The only possible approach I see is to do something along the lines of
IndexType = TypeVar("IndexType", bound=Index)
ColumnType = TypeVar("IndexType", bound=Index)
class DataFrame(NDFrame, OpsMixin, Generic[IndexType, ColumnType]):
@property
def loc(self: DataFrame[IndexType, ColumnType]) -> _LocIndexerFrame[IndexType, ColumnType]: ...
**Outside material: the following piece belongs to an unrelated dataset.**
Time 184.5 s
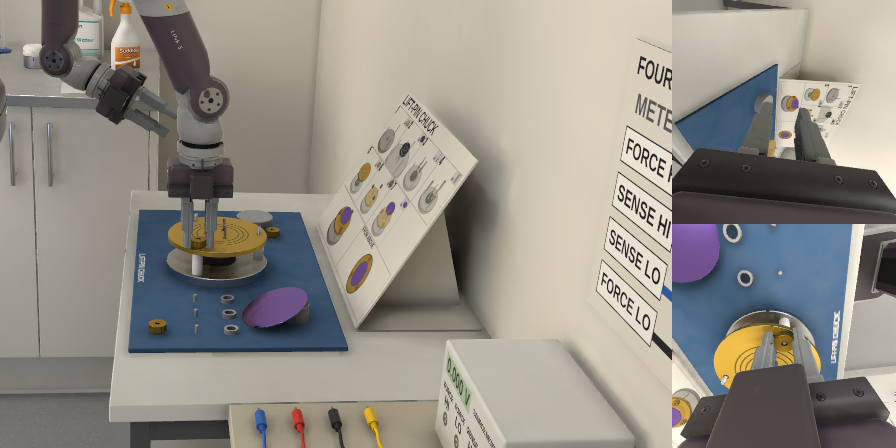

class _LocIndexerFrame(_LocIndexer, Generic[IndexType, ColumnType]):
@overload
def __getitem__(self: _LocIndexerFrame[MultiIndex, MultiIndex], key: ...) -> ...: ...
@overload
def __getitem__(self: _LocIndexerFrame[MultiIndex, Index], key: ...) -> ...: ...
@overload
def __getitem__(self: _LocIndexerFrame[Index, MultiIndex], key: ...) -> ...: ...
@overload
def __getitem__(self: _LocIndexerFrame[Index, Index], key: ...) -> ...: ...
But it looks super messy.
It's actually more of an issue that
.loc[]
is pretty permissive.
If you use
x = df.loc[key, :].copy()
then it works.
The issue here is that
df.loc[key]
is ambiguous unless you know what is inside the
DataFrame
. We can't track what is dynamically changing. So with
.loc[]
, the solution is to have users specify both the index and the columns.
Given that
the documentation explicitly shows such examples
, I think that may be too much to ask. It will certainly make applying pandas-stubs to existing repositories very difficult.
I used the examples in the documentation and turned them into a typing unit-test. Currently, this test alone raises 13 typing errors.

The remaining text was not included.